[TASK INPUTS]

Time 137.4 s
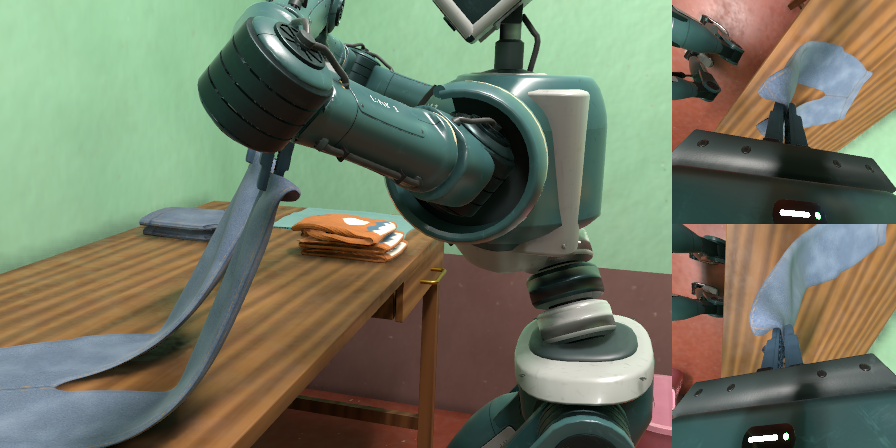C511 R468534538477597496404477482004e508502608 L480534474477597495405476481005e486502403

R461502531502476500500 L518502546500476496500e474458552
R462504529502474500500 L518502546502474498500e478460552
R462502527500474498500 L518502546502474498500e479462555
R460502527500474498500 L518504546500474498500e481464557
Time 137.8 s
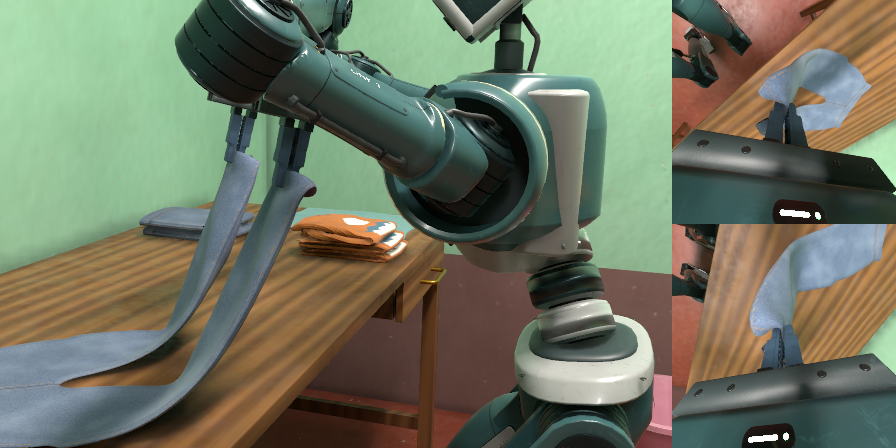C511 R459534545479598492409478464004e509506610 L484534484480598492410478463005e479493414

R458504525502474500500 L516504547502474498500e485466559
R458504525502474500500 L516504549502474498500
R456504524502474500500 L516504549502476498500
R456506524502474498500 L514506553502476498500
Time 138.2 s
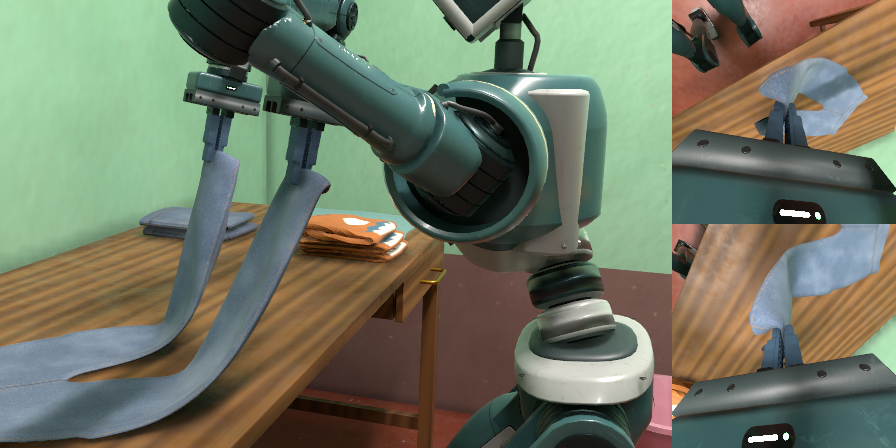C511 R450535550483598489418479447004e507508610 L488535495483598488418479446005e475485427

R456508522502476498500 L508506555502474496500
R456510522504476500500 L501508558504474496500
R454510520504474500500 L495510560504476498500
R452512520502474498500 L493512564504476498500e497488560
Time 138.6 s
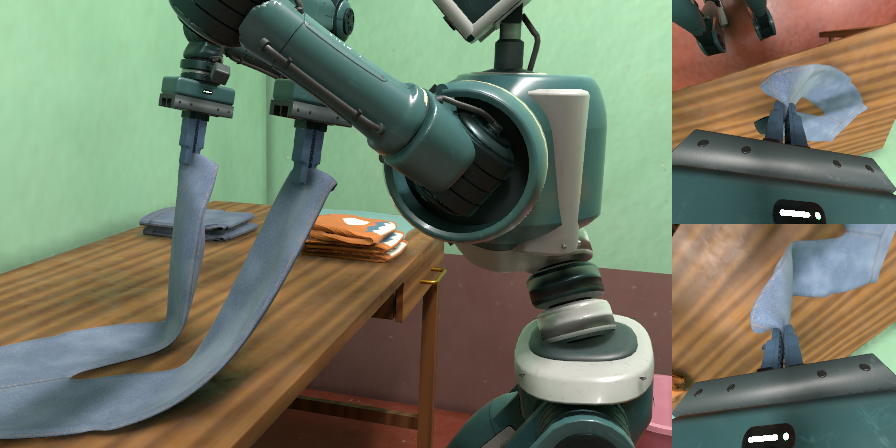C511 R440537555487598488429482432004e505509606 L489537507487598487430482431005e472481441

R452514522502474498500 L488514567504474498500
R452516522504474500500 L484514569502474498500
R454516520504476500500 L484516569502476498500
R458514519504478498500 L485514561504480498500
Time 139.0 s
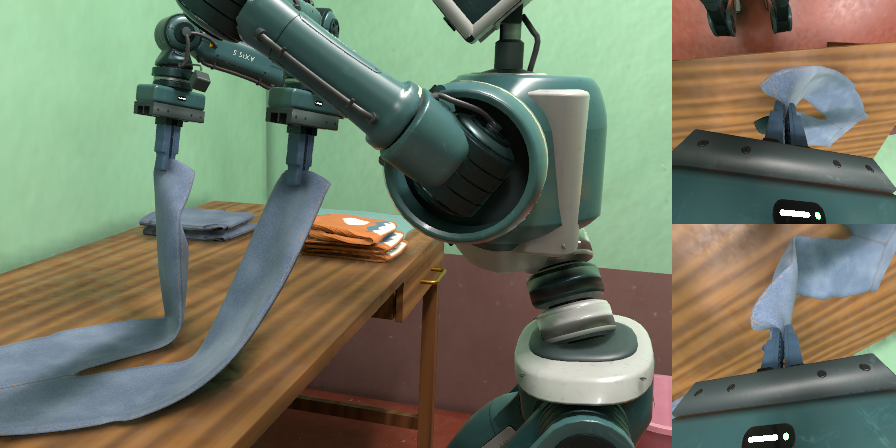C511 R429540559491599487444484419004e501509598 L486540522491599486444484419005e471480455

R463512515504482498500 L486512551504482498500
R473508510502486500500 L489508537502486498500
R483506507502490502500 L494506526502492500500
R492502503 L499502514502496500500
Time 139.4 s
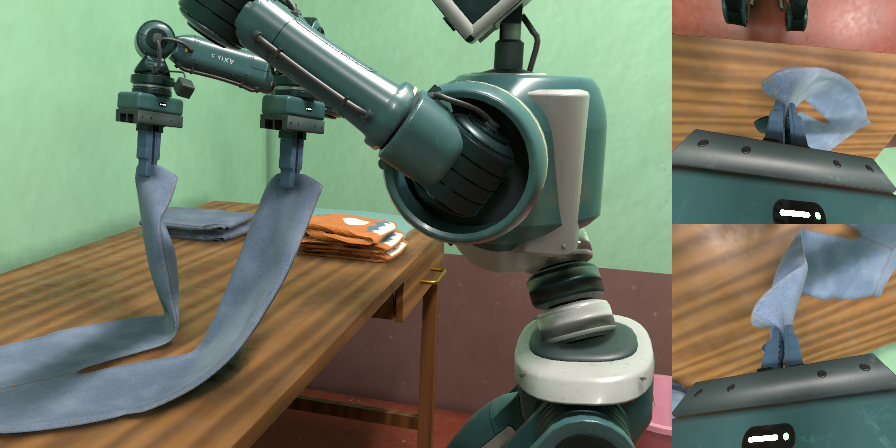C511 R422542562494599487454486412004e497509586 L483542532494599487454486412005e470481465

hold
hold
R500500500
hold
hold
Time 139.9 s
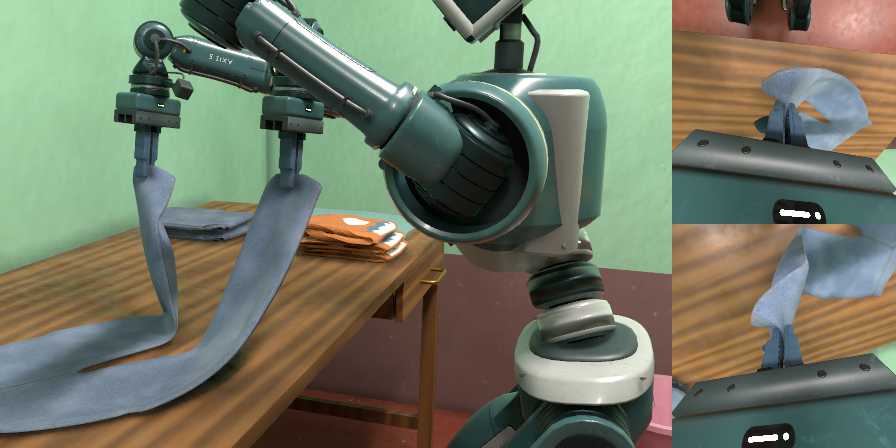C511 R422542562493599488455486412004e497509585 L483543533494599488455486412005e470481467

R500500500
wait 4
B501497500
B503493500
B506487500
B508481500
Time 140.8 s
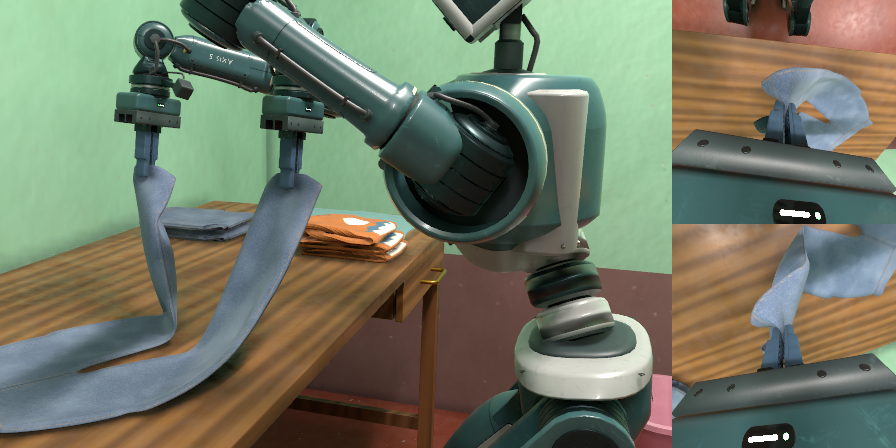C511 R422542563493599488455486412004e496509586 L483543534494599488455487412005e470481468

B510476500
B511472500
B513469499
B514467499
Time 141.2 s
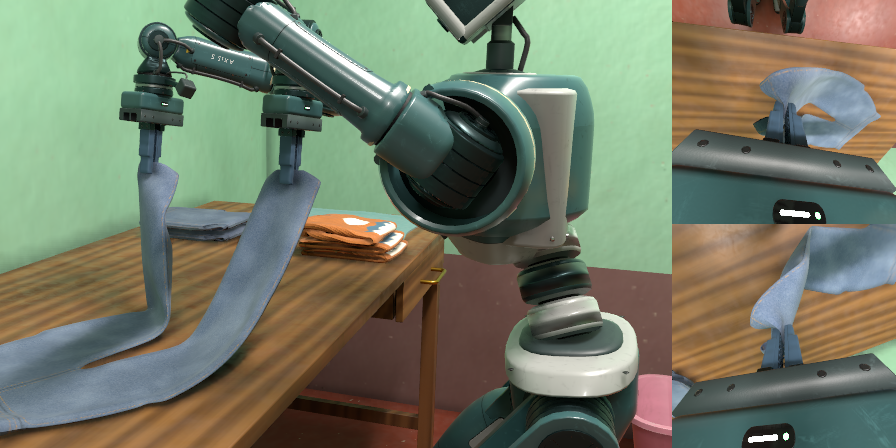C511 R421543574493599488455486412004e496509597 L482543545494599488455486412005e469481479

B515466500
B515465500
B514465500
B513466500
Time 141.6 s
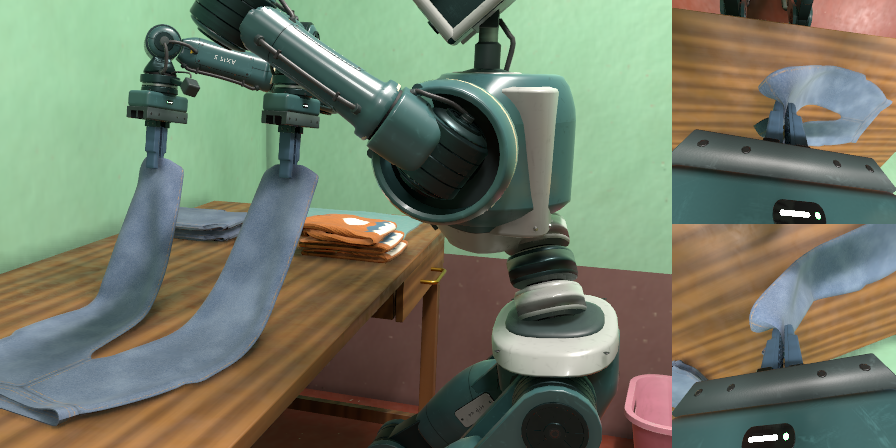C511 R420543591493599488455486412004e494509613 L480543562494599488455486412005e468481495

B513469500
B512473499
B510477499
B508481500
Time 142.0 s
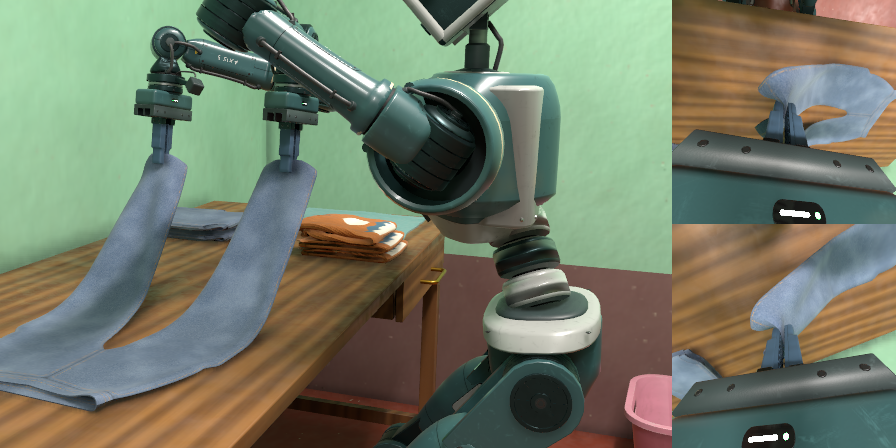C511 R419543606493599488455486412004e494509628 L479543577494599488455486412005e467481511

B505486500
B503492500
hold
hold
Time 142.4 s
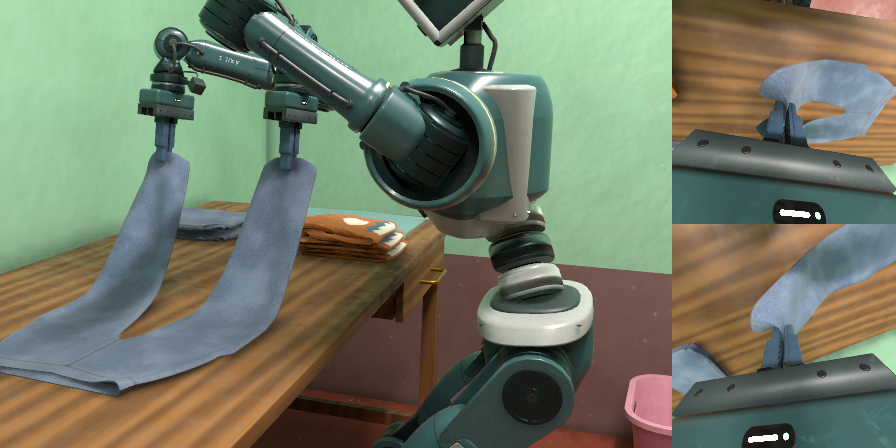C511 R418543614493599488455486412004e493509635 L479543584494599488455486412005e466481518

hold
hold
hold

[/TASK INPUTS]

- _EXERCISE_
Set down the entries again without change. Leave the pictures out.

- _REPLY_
Time 137.4 s
C511 R468534538477597496404477482004e508502608 L480534474477597495405476481005e486502403

R461502531502476500500 L518502546500476496500e474458552
R462504529502474500500 L518502546502474498500e478460552
R462502527500474498500 L518502546502474498500e479462555
R460502527500474498500 L518504546500474498500e481464557
Time 137.8 s
C511 R459534545479598492409478464004e509506610 L484534484480598492410478463005e479493414

R458504525502474500500 L516504547502474498500e485466559
R458504525502474500500 L516504549502474498500
R456504524502474500500 L516504549502476498500
R456506524502474498500 L514506553502476498500
Time 138.2 s
C511 R450535550483598489418479447004e507508610 L488535495483598488418479446005e475485427

R456508522502476498500 L508506555502474496500
R456510522504476500500 L501508558504474496500
R454510520504474500500 L495510560504476498500
R452512520502474498500 L493512564504476498500e497488560
Time 138.6 s
C511 R440537555487598488429482432004e505509606 L489537507487598487430482431005e472481441

R452514522502474498500 L488514567504474498500
R452516522504474500500 L484514569502474498500
R454516520504476500500 L484516569502476498500
R458514519504478498500 L485514561504480498500
Time 139.0 s
C511 R429540559491599487444484419004e501509598 L486540522491599486444484419005e471480455

R463512515504482498500 L486512551504482498500
R473508510502486500500 L489508537502486498500
R483506507502490502500 L494506526502492500500
R492502503 L499502514502496500500
Time 139.4 s
C511 R422542562494599487454486412004e497509586 L483542532494599487454486412005e470481465

hold
hold
R500500500
hold
hold
Time 139.9 s
C511 R422542562493599488455486412004e497509585 L483543533494599488455486412005e470481467

R500500500
wait 4
B501497500
B503493500
B506487500
B508481500
Time 140.8 s
C511 R422542563493599488455486412004e496509586 L483543534494599488455487412005e470481468

B510476500
B511472500
B513469499
B514467499
Time 141.2 s
C511 R421543574493599488455486412004e496509597 L482543545494599488455486412005e469481479

B515466500
B515465500
B514465500
B513466500
Time 141.6 s
C511 R420543591493599488455486412004e494509613 L480543562494599488455486412005e468481495

B513469500
B512473499
B510477499
B508481500
Time 142.0 s
C511 R419543606493599488455486412004e494509628 L479543577494599488455486412005e467481511

B505486500
B503492500
hold
hold
Time 142.4 s
C511 R418543614493599488455486412004e493509635 L479543584494599488455486412005e466481518

hold
hold
hold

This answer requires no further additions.